In Chou the value of a card did not always express its significance in the scheme of things. So it was with Concubines. At the end of the game they were worth only eight points—fifty-six points less than a Family Head and one hundred twenty points less than a Minister. Unless . . .

Unless the Emperor were without a Wife. In which case, the Concubine took on its negative aspect, cancelling out not only its own value but the two hundred fifty-six points that the Emperor would otherwise score.

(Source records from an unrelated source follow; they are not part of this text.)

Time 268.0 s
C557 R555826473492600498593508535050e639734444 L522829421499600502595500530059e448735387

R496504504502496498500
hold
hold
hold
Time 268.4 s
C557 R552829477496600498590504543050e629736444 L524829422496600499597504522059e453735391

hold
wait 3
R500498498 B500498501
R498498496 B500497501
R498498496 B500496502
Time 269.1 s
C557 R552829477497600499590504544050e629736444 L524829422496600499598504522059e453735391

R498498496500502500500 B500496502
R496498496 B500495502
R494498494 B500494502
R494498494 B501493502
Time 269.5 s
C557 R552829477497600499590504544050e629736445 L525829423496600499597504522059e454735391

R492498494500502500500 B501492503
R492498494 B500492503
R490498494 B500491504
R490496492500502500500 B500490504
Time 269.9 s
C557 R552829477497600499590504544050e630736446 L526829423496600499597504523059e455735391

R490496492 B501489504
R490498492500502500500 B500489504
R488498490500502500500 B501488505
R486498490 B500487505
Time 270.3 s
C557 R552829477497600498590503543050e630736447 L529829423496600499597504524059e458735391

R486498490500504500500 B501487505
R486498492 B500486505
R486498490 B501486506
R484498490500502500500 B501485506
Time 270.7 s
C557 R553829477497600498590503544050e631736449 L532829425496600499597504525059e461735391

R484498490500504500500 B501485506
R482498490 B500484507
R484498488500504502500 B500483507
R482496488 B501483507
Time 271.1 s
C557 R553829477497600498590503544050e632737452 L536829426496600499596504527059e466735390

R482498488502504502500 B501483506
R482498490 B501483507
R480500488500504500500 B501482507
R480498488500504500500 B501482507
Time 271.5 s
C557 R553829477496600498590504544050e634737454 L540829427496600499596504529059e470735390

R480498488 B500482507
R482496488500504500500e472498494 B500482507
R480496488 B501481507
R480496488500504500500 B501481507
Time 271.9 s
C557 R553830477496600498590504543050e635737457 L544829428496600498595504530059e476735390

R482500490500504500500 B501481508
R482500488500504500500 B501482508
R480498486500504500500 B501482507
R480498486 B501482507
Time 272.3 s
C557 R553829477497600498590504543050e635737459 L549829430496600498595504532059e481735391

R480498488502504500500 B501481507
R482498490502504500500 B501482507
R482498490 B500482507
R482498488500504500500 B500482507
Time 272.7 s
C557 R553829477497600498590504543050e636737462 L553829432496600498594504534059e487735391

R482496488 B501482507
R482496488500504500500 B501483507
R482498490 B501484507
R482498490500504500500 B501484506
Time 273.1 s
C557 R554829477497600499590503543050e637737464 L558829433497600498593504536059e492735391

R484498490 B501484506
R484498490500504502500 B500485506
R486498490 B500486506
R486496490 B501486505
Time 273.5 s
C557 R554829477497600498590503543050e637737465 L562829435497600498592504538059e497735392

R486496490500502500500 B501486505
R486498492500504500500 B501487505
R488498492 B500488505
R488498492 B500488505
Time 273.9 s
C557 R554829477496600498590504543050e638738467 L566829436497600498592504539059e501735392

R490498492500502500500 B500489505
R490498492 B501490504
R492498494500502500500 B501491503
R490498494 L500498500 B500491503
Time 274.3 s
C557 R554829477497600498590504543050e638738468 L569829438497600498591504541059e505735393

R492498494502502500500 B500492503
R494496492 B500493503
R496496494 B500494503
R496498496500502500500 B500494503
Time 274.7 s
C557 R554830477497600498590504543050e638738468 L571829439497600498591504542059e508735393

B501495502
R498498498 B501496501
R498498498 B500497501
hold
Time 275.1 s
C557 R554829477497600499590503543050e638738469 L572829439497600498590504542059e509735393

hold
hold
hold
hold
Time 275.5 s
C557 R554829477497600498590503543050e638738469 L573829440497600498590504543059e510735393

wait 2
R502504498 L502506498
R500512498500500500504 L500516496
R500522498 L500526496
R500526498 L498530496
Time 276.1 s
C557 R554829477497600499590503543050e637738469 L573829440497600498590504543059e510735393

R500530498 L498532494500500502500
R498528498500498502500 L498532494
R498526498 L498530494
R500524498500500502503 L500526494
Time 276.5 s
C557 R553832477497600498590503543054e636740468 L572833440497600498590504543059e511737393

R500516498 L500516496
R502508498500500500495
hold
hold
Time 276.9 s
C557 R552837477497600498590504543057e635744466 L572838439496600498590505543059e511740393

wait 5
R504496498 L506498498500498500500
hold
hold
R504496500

Likewise with the Sons. While they scored only four a piece at the final count, in the company of their respective mothers they became a liability, cancelling out not merely their own value but that of any Minister held.

The skillful player sought, therefore, to pair Wives with Sons, hold back Wives from those who held the Emperor, and, at the last throw, to off-load their pairings and Concubines in an exchange of hostages. To win by undermining their opponents.

Sergey smiled, noting that he had both Concubines in his hand. Well, good. This time he would keep them. Would make it seem he had drawn them late in the play, before he could off-load them on another.

A half hour later he had lost.

"Another game, ch'un tzu?" Heng asked, jotting down Yi's victory on the tab. Sergey glanced across. He was eleven thousand down, Chan nine, Heng eight. Yi, who had taken on Tsang's deficit of two thousand, was now twenty-eight thousand up.

Heng dealt this time. "Has anyone the Emperor?" he asked, having sorted out his own hand.

Sergey laid it down before him, then reached across to take another card from the pile. Having the Emperor made one strong. But it also made one vulnerable— to Concubines and the scheming Sons of Wives.

Again he smiled. He had a good hand—no, an excellent hand. Three Wives and three Ministers and there, at the far left of his hand, one of the Concubines. The tiny, doe-eyed one.

He looked down, momentarily abstracted from the game, thinking back to earlier that evening and to the row with Catherine. He had shut it out before, but now it came back to him. It had been his fault. He could see that now. But why did she always have to provoke him so? Why couldn't she be more like the other women he knew? He felt a mild irritation at her behavior. Why did she always have to be so stubborn? Didn't she know what it did to him? And all that business with the "technician," Shepherd. Why had she done that, if not to spite him? She knew how jealous he was. Why couldn't she be a bit more compliant? Then again, he liked her spirit. So different from Lotte and her kind.